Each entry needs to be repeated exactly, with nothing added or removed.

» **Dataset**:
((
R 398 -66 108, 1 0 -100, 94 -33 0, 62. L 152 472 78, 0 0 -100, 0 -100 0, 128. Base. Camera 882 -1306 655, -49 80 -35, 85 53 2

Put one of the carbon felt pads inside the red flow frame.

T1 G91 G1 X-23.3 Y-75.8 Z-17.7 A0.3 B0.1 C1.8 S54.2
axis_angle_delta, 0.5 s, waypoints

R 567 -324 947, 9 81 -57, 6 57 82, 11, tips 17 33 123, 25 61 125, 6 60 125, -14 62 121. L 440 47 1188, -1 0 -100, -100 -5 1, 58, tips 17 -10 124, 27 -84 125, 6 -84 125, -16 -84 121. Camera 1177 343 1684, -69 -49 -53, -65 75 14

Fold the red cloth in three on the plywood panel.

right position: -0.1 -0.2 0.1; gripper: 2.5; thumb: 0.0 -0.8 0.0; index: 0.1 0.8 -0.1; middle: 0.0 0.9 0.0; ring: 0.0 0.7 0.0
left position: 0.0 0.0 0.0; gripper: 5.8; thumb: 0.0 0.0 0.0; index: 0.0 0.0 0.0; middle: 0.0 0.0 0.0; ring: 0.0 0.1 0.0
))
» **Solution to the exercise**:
R 398 -66 108, 1 0 -100, 94 -33 0, 62. L 152 472 78, 0 0 -100, 0 -100 0, 128. Base. Camera 882 -1306 655, -49 80 -35, 85 53 2

Put one of the carbon felt pads inside the red flow frame.

T1 G91 G1 X-23.3 Y-75.8 Z-17.7 A0.3 B0.1 C1.8 S54.2
axis_angle_delta, 0.5 s, waypoints

R 567 -324 947, 9 81 -57, 6 57 82, 11, tips 17 33 123, 25 61 125, 6 60 125, -14 62 121. L 440 47 1188, -1 0 -100, -100 -5 1, 58, tips 17 -10 124, 27 -84 125, 6 -84 125, -16 -84 121. Camera 1177 343 1684, -69 -49 -53, -65 75 14

Fold the red cloth in three on the plywood panel.

right position: -0.1 -0.2 0.1; gripper: 2.5; thumb: 0.0 -0.8 0.0; index: 0.1 0.8 -0.1; middle: 0.0 0.9 0.0; ring: 0.0 0.7 0.0
left position: 0.0 0.0 0.0; gripper: 5.8; thumb: 0.0 0.0 0.0; index: 0.0 0.0 0.0; middle: 0.0 0.0 0.0; ring: 0.0 0.1 0.0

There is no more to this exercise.